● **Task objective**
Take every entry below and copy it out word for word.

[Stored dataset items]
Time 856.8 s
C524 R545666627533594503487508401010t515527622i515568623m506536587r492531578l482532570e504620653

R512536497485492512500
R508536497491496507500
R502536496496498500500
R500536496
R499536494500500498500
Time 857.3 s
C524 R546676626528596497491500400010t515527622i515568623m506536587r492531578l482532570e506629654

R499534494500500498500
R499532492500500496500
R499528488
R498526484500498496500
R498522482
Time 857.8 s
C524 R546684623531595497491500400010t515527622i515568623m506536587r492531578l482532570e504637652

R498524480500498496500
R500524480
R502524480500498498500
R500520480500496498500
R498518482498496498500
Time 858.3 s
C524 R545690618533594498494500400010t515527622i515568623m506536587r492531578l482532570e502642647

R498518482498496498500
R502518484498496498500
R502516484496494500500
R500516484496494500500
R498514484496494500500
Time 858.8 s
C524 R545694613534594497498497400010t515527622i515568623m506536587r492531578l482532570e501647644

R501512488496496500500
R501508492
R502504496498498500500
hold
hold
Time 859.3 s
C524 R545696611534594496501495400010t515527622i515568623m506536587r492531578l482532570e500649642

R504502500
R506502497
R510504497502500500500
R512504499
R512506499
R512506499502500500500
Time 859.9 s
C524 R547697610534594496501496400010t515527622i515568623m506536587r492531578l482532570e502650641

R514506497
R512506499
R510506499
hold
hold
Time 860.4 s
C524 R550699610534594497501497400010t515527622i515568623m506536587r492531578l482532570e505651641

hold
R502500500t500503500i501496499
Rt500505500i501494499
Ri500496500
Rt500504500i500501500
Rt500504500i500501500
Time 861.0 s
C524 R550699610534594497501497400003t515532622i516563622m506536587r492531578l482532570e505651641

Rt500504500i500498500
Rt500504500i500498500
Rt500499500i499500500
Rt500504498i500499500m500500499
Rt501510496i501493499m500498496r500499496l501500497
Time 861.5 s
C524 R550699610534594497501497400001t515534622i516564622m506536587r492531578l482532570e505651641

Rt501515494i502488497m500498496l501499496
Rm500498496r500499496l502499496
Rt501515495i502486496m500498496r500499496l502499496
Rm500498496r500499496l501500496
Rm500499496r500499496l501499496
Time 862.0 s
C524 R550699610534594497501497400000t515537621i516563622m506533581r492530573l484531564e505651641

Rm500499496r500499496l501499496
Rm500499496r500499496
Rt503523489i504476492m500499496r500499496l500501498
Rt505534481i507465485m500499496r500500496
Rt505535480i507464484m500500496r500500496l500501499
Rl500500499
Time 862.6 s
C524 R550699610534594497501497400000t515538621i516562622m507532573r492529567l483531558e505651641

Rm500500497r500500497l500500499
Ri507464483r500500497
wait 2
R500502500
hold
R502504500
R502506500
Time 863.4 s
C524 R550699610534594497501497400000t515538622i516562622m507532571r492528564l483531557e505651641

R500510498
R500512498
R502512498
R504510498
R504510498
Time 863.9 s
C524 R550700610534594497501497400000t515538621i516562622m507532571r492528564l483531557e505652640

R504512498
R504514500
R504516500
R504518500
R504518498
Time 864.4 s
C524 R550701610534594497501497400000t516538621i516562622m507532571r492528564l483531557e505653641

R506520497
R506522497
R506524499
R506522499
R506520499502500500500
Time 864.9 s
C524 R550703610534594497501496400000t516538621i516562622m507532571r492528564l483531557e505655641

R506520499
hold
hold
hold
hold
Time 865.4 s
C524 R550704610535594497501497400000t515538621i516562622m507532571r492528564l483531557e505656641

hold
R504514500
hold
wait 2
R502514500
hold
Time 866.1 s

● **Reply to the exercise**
Time 856.8 s
C524 R545666627533594503487508401010t515527622i515568623m506536587r492531578l482532570e504620653

R512536497485492512500
R508536497491496507500
R502536496496498500500
R500536496
R499536494500500498500
Time 857.3 s
C524 R546676626528596497491500400010t515527622i515568623m506536587r492531578l482532570e506629654

R499534494500500498500
R499532492500500496500
R499528488
R498526484500498496500
R498522482
Time 857.8 s
C524 R546684623531595497491500400010t515527622i515568623m506536587r492531578l482532570e504637652

R498524480500498496500
R500524480
R502524480500498498500
R500520480500496498500
R498518482498496498500
Time 858.3 s
C524 R545690618533594498494500400010t515527622i515568623m506536587r492531578l482532570e502642647

R498518482498496498500
R502518484498496498500
R502516484496494500500
R500516484496494500500
R498514484496494500500
Time 858.8 s
C524 R545694613534594497498497400010t515527622i515568623m506536587r492531578l482532570e501647644

R501512488496496500500
R501508492
R502504496498498500500
hold
hold
Time 859.3 s
C524 R545696611534594496501495400010t515527622i515568623m506536587r492531578l482532570e500649642

R504502500
R506502497
R510504497502500500500
R512504499
R512506499
R512506499502500500500
Time 859.9 s
C524 R547697610534594496501496400010t515527622i515568623m506536587r492531578l482532570e502650641

R514506497
R512506499
R510506499
hold
hold
Time 860.4 s
C524 R550699610534594497501497400010t515527622i515568623m506536587r492531578l482532570e505651641

hold
R502500500t500503500i501496499
Rt500505500i501494499
Ri500496500
Rt500504500i500501500
Rt500504500i500501500
Time 861.0 s
C524 R550699610534594497501497400003t515532622i516563622m506536587r492531578l482532570e505651641

Rt500504500i500498500
Rt500504500i500498500
Rt500499500i499500500
Rt500504498i500499500m500500499
Rt501510496i501493499m500498496r500499496l501500497
Time 861.5 s
C524 R550699610534594497501497400001t515534622i516564622m506536587r492531578l482532570e505651641

Rt501515494i502488497m500498496l501499496
Rm500498496r500499496l502499496
Rt501515495i502486496m500498496r500499496l502499496
Rm500498496r500499496l501500496
Rm500499496r500499496l501499496
Time 862.0 s
C524 R550699610534594497501497400000t515537621i516563622m506533581r492530573l484531564e505651641

Rm500499496r500499496l501499496
Rm500499496r500499496
Rt503523489i504476492m500499496r500499496l500501498
Rt505534481i507465485m500499496r500500496
Rt505535480i507464484m500500496r500500496l500501499
Rl500500499
Time 862.6 s
C524 R550699610534594497501497400000t515538621i516562622m507532573r492529567l483531558e505651641

Rm500500497r500500497l500500499
Ri507464483r500500497
wait 2
R500502500
hold
R502504500
R502506500
Time 863.4 s
C524 R550699610534594497501497400000t515538622i516562622m507532571r492528564l483531557e505651641

R500510498
R500512498
R502512498
R504510498
R504510498
Time 863.9 s
C524 R550700610534594497501497400000t515538621i516562622m507532571r492528564l483531557e505652640

R504512498
R504514500
R504516500
R504518500
R504518498
Time 864.4 s
C524 R550701610534594497501497400000t516538621i516562622m507532571r492528564l483531557e505653641

R506520497
R506522497
R506524499
R506522499
R506520499502500500500
Time 864.9 s
C524 R550703610534594497501496400000t516538621i516562622m507532571r492528564l483531557e505655641

R506520499
hold
hold
hold
hold
Time 865.4 s
C524 R550704610535594497501497400000t515538621i516562622m507532571r492528564l483531557e505656641

hold
R504514500
hold
wait 2
R502514500
hold
Time 866.1 s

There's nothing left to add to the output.